Direct vs. Indirect Methods

  • Indirect methods are non-invasive (NIBP, oscillometric, Doppler flow).
  • Direct methods involve an arterial catheter or central venous line.
  • IBP is also an indirect method.

Direct Blood Pressure Monitoring

  • Provides precise measurement of blood pressure.
  • Requires an invasive procedure consisting of inserting a catheter into a peripheral artery, and connecting it to a transducer.

Invasive Blood Pressure (IBP) Monitoring

  • Reading obtained via an indwelling catheter inserted into a specified artery.
  • The catheter is attached to a pressure transducer and monitor.
  • IBP is most often used in referral medicine.
  • Equine practices and in research depend on IBP.
  • Waveform and numerical pressures are given through this monitoring system.
  • IBP provides continuous, real-time readings.
  • IBP is considered the most accurate method of monitoring
  • An arterial catheter is placed in the dorsal pedal metatarsal artery most of the time.
  • It's important to zero the system or sample blood for arterial blood gas.
  • Risk of serious bleed from arterial line
  • A video on hemodynamic monitoring can be found at the given URL.

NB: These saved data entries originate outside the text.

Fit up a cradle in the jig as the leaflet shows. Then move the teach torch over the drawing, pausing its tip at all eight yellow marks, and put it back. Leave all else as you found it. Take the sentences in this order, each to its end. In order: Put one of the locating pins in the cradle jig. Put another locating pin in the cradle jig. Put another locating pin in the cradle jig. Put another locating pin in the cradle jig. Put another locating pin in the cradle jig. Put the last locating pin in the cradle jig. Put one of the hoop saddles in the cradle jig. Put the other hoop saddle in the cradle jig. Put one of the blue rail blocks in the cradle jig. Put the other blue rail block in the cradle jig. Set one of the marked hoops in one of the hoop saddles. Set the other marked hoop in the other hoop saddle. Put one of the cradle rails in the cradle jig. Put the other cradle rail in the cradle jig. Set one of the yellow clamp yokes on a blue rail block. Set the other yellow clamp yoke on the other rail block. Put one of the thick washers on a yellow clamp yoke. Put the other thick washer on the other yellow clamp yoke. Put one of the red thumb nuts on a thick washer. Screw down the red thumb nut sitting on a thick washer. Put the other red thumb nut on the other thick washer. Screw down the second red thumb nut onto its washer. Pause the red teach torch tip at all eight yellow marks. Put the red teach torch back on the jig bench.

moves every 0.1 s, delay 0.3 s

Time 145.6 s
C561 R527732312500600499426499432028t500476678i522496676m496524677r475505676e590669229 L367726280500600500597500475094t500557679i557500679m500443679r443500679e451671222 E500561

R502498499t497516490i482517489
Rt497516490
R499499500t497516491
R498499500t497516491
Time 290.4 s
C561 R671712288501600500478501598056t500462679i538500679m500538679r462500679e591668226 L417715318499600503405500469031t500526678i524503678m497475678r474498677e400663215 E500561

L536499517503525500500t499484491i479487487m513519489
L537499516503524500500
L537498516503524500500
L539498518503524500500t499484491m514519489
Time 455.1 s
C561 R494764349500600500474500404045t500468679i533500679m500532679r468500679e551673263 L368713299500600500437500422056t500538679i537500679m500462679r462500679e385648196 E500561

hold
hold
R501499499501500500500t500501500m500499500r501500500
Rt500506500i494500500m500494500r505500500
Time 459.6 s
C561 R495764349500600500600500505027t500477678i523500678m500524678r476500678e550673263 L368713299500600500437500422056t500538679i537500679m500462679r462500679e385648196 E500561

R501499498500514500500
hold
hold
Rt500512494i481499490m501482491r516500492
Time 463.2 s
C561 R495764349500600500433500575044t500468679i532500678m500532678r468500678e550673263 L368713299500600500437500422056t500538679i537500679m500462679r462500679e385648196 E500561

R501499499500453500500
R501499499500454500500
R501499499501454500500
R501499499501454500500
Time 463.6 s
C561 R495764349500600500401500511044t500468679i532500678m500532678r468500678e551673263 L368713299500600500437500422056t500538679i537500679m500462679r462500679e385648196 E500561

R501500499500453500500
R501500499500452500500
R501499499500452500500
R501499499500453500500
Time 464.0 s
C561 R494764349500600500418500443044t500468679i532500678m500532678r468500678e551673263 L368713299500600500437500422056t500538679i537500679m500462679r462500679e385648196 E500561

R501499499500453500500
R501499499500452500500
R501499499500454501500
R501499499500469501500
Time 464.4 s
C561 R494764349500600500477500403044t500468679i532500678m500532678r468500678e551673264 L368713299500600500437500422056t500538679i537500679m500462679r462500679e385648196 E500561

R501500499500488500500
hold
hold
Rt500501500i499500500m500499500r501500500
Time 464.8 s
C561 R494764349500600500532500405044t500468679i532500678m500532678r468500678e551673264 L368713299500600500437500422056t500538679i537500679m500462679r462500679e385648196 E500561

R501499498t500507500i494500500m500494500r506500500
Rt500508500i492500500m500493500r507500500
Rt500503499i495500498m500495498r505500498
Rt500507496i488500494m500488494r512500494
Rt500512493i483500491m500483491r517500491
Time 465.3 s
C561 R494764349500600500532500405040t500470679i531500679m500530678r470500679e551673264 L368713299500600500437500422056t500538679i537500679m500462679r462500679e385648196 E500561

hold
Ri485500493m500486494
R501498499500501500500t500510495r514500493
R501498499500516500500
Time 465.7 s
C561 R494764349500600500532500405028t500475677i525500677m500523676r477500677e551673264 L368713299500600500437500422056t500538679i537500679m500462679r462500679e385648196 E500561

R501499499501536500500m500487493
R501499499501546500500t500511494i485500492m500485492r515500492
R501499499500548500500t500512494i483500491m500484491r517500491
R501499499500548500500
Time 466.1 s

Central Venous Pressure Monitoring

Central venous pressure monitoring is another invasive blood pressure monitoring method

Components

  • CVP includes a manometer or multiparameter digital monitor to detect pressure in a large central vein.
  • Video on set-up for CVP using an older method of a basic water manometer.
  • In Central Venous Pressure, blood pressure is monitored in the anterior vena cava using a jugular catheter (a central line)
  • The machine assesses blood return to the heart and functioning heart.
  • It is a direct form of measurement utilizing a long jugular catheter.

Trend Monitoring

  • The trends of the patient's blood pressure should be the primary focus rather than single continuous readings.
  • It can detect any overhydration on the part of the patient for the administration of IV fluids

Case Example

  • A 15 kg, two-year-old female beagle undergoing ovariohysterectomy has received acepromazine-hydromorphone premedication and propofol for anesthetic induction.
  • Maintenance is performed with isoflurane.
  • Twenty minutes into the procedure, these vitals are recorded: a temperature of 99.5 F, pulse of 45 bpm, respiratory rate of 12 breaths per minute, and Doppler blood pressure of 75 mmHg.
  • Problem is hypotension due to bradycardia.
  • The patient is at risk for reduced levels of CO.
  • A DVM would likely prescribe atropine or glycopyrrolate.
  • With a corrected HR, blood pressure should improve and cardiac output will return to normal.